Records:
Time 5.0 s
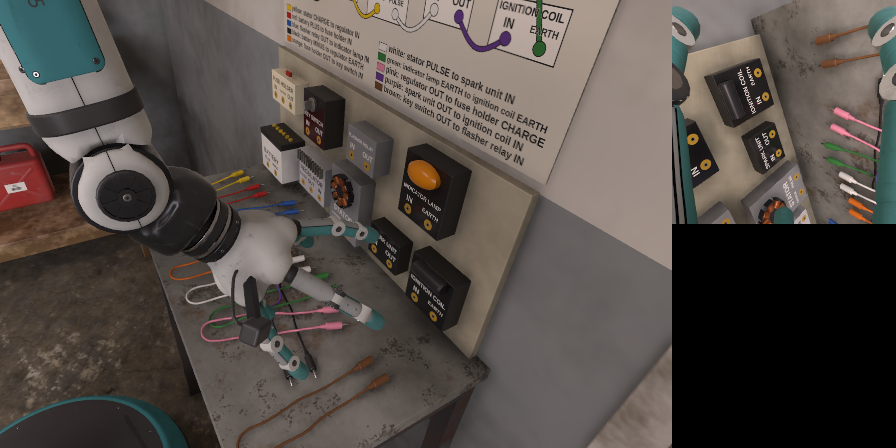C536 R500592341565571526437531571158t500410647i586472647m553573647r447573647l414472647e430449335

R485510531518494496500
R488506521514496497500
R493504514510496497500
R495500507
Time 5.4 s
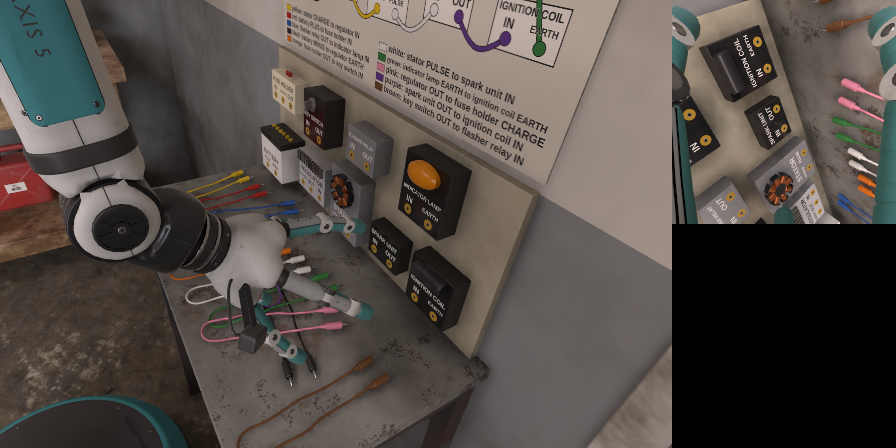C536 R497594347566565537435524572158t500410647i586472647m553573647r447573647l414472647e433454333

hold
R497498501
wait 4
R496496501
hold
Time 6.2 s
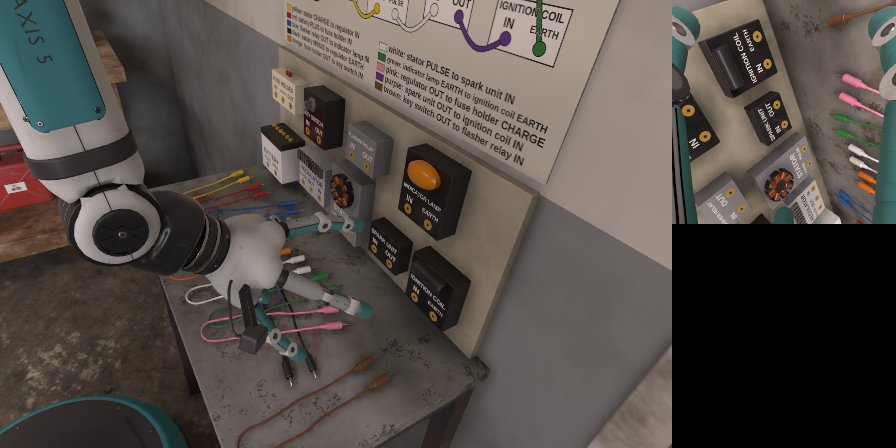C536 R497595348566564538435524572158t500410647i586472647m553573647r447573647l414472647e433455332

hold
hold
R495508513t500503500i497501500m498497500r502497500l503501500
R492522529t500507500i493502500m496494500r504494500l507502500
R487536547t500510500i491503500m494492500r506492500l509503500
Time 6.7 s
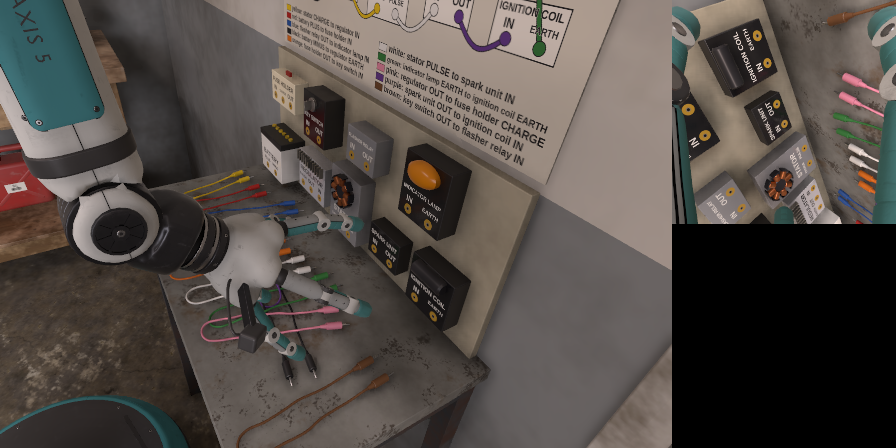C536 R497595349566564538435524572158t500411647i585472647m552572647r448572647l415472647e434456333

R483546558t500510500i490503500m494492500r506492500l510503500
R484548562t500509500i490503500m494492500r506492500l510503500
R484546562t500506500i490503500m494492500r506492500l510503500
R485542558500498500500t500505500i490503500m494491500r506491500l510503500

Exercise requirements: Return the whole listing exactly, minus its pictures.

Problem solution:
Time 5.0 s
C536 R500592341565571526437531571158t500410647i586472647m553573647r447573647l414472647e430449335

R485510531518494496500
R488506521514496497500
R493504514510496497500
R495500507
Time 5.4 s
C536 R497594347566565537435524572158t500410647i586472647m553573647r447573647l414472647e433454333

hold
R497498501
wait 4
R496496501
hold
Time 6.2 s
C536 R497595348566564538435524572158t500410647i586472647m553573647r447573647l414472647e433455332

hold
hold
R495508513t500503500i497501500m498497500r502497500l503501500
R492522529t500507500i493502500m496494500r504494500l507502500
R487536547t500510500i491503500m494492500r506492500l509503500
Time 6.7 s
C536 R497595349566564538435524572158t500411647i585472647m552572647r448572647l415472647e434456333

R483546558t500510500i490503500m494492500r506492500l510503500
R484548562t500509500i490503500m494492500r506492500l510503500
R484546562t500506500i490503500m494492500r506492500l510503500
R485542558500498500500t500505500i490503500m494491500r506491500l510503500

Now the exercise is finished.